The Week In Hindsight 14 February 2014
The NIKKEI came in final place against other developed market indices this week as consumer confidence dipped while the nation itself posted its largest current account deficit ever. The spread between the value of imports and exports widened to 0.2 trillion yen for the month of January, driven by record levels of imports while exports on the month were seen as suppressed due to the recovery in the yen.
Despite the drop in stocks Japanese policy makers remain satisfied with the outlook for the economy. Robust performances from CPI indexes have helped to boost confidence in the government’s ability to end deflation while the sales tax increase due in April is likely to lead to yet more stimulus in the summer. This would be positive for stocks and should ensure that the correction in the NIKKEI bottoms at the 13,000 level.
For investors in Japan the road ahead is likely to get rougher as the outlook surrounding the impact of April’s sales tax is uncertain however, there is a supporting case for staying invested in the nation. This is as any indications of trouble being in store for the economy are likely to be met by further volleys of money printing and bond buying which would supportive of higher levels for stocks alone.

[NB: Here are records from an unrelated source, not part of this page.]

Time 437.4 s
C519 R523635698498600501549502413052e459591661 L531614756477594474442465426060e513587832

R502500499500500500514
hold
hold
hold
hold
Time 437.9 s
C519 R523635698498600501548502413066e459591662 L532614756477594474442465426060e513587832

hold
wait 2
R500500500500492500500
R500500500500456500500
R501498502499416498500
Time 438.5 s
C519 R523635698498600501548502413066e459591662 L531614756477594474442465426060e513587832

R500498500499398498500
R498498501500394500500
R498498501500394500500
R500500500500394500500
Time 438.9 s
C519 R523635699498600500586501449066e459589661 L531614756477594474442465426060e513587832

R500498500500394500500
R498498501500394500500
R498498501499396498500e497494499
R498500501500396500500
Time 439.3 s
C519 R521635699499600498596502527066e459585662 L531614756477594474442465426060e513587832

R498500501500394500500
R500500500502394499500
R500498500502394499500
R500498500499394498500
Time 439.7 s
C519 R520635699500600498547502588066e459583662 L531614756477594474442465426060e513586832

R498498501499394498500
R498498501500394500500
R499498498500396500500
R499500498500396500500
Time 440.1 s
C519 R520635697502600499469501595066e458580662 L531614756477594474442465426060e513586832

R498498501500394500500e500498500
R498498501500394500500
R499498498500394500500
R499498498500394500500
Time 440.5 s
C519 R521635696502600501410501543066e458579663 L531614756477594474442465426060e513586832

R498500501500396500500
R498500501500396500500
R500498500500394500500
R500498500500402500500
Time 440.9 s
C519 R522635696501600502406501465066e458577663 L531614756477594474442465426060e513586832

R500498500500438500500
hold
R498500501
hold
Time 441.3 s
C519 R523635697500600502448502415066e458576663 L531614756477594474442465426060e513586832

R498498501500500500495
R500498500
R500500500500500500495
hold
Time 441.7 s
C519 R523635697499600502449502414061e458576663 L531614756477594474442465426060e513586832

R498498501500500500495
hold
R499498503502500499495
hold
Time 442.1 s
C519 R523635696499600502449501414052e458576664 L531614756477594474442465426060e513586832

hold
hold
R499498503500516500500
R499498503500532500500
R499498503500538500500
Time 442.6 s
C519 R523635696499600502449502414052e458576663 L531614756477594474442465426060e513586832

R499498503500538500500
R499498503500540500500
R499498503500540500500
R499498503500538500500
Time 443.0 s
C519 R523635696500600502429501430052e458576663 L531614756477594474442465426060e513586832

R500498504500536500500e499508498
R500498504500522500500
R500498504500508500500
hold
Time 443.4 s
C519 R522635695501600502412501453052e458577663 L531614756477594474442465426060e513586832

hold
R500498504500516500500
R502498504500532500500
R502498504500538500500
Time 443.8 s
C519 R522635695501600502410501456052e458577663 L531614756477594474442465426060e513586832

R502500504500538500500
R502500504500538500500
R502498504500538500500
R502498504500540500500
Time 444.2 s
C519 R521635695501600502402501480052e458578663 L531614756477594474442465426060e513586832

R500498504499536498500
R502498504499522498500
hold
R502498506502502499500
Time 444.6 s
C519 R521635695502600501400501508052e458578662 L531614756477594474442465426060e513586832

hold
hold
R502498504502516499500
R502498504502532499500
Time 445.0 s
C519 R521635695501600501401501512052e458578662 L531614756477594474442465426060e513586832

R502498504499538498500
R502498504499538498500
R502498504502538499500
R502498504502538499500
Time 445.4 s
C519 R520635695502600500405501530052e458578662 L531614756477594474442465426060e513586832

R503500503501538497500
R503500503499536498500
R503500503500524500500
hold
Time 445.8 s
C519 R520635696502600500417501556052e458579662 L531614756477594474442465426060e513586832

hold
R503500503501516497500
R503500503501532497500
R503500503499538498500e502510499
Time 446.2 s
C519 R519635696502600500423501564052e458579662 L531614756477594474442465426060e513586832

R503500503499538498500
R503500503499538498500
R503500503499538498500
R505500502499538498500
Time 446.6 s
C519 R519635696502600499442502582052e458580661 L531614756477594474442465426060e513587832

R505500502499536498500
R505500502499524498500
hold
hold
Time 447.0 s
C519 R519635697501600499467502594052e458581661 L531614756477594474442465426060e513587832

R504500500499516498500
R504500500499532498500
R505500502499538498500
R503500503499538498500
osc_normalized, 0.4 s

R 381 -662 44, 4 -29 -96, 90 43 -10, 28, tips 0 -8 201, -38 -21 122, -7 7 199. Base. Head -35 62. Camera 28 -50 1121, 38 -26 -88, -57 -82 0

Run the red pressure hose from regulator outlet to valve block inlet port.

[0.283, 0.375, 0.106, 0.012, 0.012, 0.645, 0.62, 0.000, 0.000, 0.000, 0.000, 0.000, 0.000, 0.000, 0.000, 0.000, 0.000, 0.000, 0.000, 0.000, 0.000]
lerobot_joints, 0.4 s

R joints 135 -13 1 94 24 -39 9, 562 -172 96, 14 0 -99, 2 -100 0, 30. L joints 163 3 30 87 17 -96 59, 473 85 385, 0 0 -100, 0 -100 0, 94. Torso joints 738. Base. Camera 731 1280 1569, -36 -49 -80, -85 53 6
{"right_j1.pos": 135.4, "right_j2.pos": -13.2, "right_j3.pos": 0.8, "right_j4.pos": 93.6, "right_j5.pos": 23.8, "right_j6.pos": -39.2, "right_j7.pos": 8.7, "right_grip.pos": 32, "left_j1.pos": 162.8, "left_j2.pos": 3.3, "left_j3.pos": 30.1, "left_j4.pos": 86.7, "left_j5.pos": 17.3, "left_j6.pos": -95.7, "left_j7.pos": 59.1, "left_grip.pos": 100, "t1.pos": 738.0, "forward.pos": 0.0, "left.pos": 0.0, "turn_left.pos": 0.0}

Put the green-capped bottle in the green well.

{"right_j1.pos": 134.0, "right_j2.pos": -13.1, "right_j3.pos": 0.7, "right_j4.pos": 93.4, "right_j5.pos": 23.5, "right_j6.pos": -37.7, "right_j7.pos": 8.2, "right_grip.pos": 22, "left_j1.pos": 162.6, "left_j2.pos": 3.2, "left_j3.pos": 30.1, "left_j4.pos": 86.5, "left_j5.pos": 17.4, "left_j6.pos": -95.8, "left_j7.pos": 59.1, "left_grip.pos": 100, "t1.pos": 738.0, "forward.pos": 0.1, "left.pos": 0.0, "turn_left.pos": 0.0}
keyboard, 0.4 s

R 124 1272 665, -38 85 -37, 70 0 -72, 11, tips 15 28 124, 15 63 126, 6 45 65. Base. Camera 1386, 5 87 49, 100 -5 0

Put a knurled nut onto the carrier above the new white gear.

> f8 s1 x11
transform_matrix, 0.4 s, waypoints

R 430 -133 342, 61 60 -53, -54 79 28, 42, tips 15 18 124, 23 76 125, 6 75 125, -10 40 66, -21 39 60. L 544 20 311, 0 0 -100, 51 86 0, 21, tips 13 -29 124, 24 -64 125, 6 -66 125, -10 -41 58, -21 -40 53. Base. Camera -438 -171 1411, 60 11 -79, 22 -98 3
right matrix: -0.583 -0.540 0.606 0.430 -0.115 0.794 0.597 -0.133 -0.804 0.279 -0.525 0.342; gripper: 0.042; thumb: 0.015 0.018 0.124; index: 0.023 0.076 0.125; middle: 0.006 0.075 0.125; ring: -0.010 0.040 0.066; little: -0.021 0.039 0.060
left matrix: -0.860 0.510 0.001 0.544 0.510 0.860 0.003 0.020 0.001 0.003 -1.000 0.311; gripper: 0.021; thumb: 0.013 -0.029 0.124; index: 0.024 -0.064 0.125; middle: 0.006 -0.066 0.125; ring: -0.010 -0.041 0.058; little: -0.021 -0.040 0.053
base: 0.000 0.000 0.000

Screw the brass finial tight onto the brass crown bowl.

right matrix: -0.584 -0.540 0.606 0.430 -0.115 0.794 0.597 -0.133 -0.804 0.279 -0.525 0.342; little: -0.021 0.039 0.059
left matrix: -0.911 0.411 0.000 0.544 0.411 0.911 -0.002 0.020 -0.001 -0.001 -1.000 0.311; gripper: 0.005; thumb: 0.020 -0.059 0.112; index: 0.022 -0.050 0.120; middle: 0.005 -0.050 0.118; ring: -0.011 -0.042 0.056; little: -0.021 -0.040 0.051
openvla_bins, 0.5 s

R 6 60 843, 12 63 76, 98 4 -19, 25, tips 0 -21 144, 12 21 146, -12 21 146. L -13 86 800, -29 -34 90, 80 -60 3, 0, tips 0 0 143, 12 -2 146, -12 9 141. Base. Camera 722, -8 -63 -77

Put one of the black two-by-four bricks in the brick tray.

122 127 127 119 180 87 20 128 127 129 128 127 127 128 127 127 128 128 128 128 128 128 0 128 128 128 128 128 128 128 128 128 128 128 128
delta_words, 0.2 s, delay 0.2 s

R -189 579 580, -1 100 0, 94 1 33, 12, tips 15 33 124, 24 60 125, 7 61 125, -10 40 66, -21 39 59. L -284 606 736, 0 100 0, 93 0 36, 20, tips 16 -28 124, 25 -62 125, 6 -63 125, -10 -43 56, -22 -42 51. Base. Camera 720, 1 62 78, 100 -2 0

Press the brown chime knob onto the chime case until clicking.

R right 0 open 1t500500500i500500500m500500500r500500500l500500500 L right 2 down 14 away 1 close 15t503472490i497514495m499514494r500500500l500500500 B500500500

In addition to this, many commentators have a tendency to forget the $16 trillion of household financial assets which are currently asleep in Japan. It is estimated that 50% of this amount currently takes the form of cash deposits. Should incentives to hold cash reduce further at a time when JGB (Japanese Government Bond) yields continue to compress, capital flows toward equities could increase dramatically. Given the sheer scale of cash piles on household balance sheets, the transference of even a small portion of this into equities has the potential to have a significant impact upon Japanese stock markets.
For these reasons we continue to believe that the stars are aligned for Japanese stockholders.